Mary Mulvey, founder of EcoTourism Ireland, in this interview shares her experience gained as ecotourism pioneer and advocate for a more sustainable tourism in Ireland. Learn about the challenges and inspiring examples of responsible travel and tourism businesses.
Mary, your extensive professional career in tourism has led you to positions in Tourism Boards like Fáilte Ireland and the Peatland Conservation Council, national ecotourism projects such as Greenbox, and now, trainer and CEO of Ecotourism Ireland; do you remember what brought you to working in tourism in the first place?
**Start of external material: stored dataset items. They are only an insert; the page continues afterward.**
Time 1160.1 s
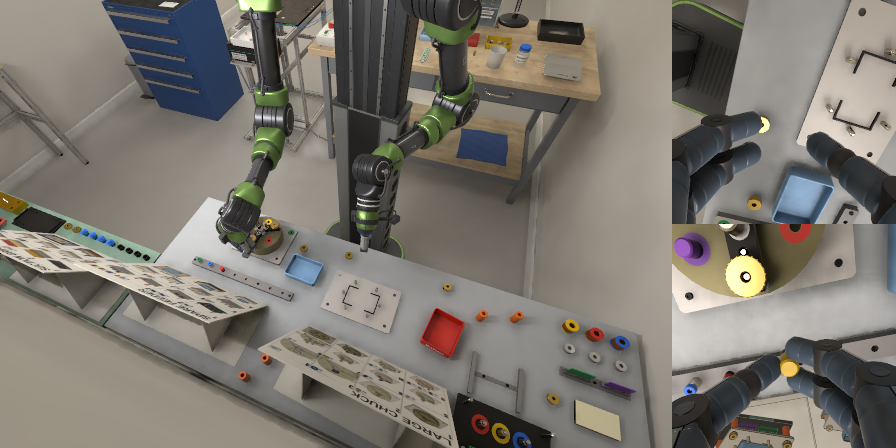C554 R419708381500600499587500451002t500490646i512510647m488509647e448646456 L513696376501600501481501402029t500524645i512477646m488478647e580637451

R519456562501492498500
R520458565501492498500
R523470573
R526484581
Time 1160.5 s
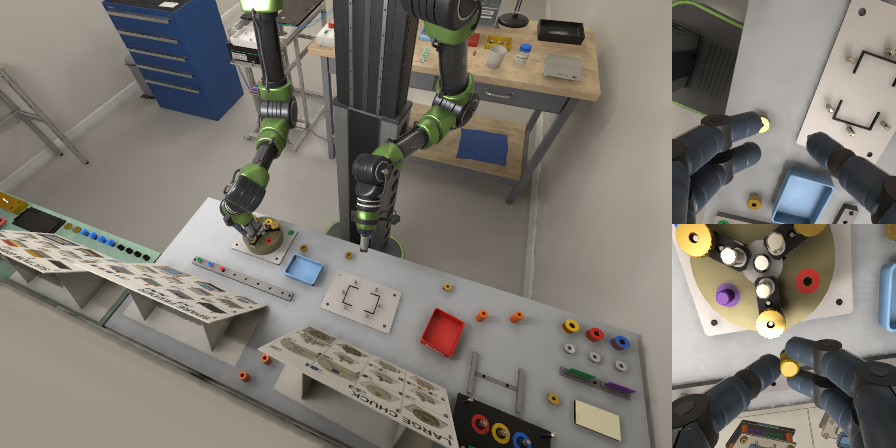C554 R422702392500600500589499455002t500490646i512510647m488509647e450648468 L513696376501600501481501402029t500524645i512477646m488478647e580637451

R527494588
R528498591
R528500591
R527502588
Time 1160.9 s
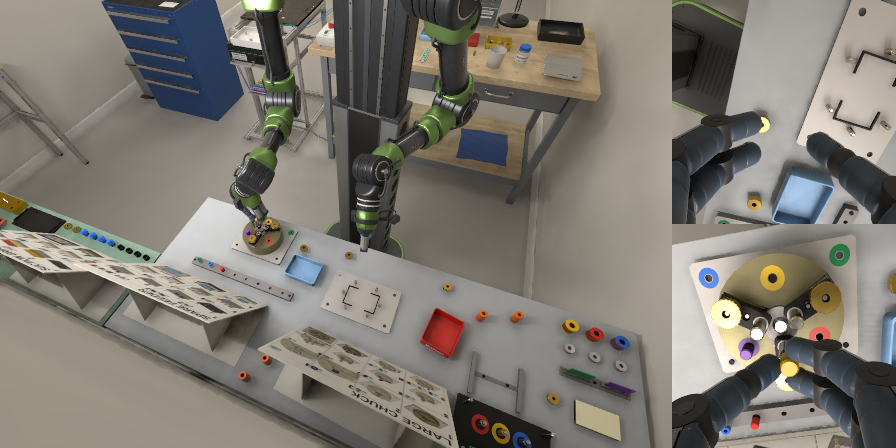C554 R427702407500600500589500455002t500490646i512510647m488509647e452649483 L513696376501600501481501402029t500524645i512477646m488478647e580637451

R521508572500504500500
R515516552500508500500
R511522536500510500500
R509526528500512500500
When was the first time you heard about sustainability in connection with tourism?
In my first job at the English Tourism Board, I recall in Bath – late 1980s – a case of overtourism, where tour buses were causing so much disturbance in the city that affected residents in their gardens began hosing tourists in their tour buses, which resulted in much debate. The word sustainability wasn’t used back then, if I remember well, rather visitor management.
What were your first thoughts on “ecotourism” when you started your career, and how has your view on it changed over the years?
My first thoughts were ironically formed when I took a holiday in Costa Rica in 2002 (the International Year of Ecotourism). I was never a sun holiday fan and found G Adventures on a National Geographic website. I think that ecotourism is still a misunderstood concept, caught up in misinformation. Too many consultants write about it, and before the GSTC [Global Sustainable Tourism Council] was established, there were too many different standards.
If all tourism businesses and destinations practiced some basic sustainability principles linked to resources, community and environment, we would have a different world.
When founding the Ecotourism Ireland organization, did you anticipate tourism sustainability to become such a hot topic and now mainstream concern?
I knew it would become topical, but, in Ireland it is still not on the radar of key policy makers. Lack of education continues to be the issue. Hopefully, the market will continue to drive change in business practices through growing demand of less intensive tourism.
Which have been the main challenges you had to overcome with Ecotourism Ireland as organization, and the promotion of ecotourism in the country?
The main challenge is getting the key stakeholders to embrace sustainability in tourism.
The organization receives no funding, so our own sustainability and being able to network outside of Ireland has been a challenge. The recession and crash of Irelands Celtic Tiger has made surviving difficult.
Looking back at my 13 years of promoting ecotourism and sustainability in Ireland, the public policy legacy is disappointing. But each year, there is more commitment from destinations, like Inishbofin island (160 people), and new tour operators, which gives me a lot of hope.
Do you agree with the notion that, before focusing on sustainability, tourism businesses have to be financially viable? Or is it now the other way around?
Yes, I think businesses need to be financially viable, but usually because of a focus on sustainability they are. Basic business plans do need to be in place for business success. However, in times of recession, even if everything on the business end is done well, the market might not be able to respond. I am not aware of any new ecotourism business in Ireland which has failed since 2008.
How important is the sustainability performance for the competitiveness of a destination, such as Ireland?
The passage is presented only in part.